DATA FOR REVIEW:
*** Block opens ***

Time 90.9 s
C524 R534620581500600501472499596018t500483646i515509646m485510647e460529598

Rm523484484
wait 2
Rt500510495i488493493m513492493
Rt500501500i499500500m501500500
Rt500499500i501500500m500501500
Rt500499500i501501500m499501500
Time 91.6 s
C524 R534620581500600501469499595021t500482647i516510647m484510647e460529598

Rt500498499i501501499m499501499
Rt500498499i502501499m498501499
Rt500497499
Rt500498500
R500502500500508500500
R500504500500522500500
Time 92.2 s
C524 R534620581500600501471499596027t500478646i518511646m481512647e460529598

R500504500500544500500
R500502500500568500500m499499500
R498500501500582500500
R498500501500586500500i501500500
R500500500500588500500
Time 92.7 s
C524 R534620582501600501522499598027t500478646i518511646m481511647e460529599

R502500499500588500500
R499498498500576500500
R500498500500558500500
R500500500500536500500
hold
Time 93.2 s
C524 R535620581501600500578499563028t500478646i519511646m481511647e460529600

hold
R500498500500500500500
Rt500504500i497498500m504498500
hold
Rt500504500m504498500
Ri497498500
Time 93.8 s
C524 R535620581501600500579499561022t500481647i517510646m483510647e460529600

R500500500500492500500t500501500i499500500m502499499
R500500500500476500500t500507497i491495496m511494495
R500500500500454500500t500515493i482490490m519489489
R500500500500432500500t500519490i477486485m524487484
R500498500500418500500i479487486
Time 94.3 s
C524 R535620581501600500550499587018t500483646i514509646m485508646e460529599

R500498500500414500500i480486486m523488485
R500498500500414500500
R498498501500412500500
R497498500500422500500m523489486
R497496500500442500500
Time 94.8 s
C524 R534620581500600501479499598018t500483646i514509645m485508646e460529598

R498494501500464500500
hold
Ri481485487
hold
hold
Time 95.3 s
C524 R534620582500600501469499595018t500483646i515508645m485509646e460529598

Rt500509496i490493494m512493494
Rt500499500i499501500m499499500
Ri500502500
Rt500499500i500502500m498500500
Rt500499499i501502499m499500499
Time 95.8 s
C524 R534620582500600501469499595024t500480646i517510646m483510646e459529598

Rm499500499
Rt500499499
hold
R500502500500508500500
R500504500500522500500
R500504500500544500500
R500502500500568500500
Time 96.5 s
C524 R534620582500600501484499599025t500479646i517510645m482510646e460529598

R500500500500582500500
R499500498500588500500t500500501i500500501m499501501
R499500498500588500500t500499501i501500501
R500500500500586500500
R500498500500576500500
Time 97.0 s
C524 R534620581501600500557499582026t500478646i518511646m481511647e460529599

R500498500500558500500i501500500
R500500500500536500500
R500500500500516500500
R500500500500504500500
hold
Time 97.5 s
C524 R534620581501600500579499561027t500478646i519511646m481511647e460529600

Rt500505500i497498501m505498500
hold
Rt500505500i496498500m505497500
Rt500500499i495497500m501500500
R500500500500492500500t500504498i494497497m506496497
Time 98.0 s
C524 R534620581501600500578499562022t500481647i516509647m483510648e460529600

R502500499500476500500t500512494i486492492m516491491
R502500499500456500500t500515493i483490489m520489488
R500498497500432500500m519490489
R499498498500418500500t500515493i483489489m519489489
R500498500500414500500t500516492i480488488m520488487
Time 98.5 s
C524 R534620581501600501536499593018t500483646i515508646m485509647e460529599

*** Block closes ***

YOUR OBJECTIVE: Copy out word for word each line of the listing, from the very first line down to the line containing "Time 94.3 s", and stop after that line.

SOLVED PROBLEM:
Time 90.9 s
C524 R534620581500600501472499596018t500483646i515509646m485510647e460529598

Rm523484484
wait 2
Rt500510495i488493493m513492493
Rt500501500i499500500m501500500
Rt500499500i501500500m500501500
Rt500499500i501501500m499501500
Time 91.6 s
C524 R534620581500600501469499595021t500482647i516510647m484510647e460529598

Rt500498499i501501499m499501499
Rt500498499i502501499m498501499
Rt500497499
Rt500498500
R500502500500508500500
R500504500500522500500
Time 92.2 s
C524 R534620581500600501471499596027t500478646i518511646m481512647e460529598

R500504500500544500500
R500502500500568500500m499499500
R498500501500582500500
R498500501500586500500i501500500
R500500500500588500500
Time 92.7 s
C524 R534620582501600501522499598027t500478646i518511646m481511647e460529599

R502500499500588500500
R499498498500576500500
R500498500500558500500
R500500500500536500500
hold
Time 93.2 s
C524 R535620581501600500578499563028t500478646i519511646m481511647e460529600

hold
R500498500500500500500
Rt500504500i497498500m504498500
hold
Rt500504500m504498500
Ri497498500
Time 93.8 s
C524 R535620581501600500579499561022t500481647i517510646m483510647e460529600

R500500500500492500500t500501500i499500500m502499499
R500500500500476500500t500507497i491495496m511494495
R500500500500454500500t500515493i482490490m519489489
R500500500500432500500t500519490i477486485m524487484
R500498500500418500500i479487486
Time 94.3 s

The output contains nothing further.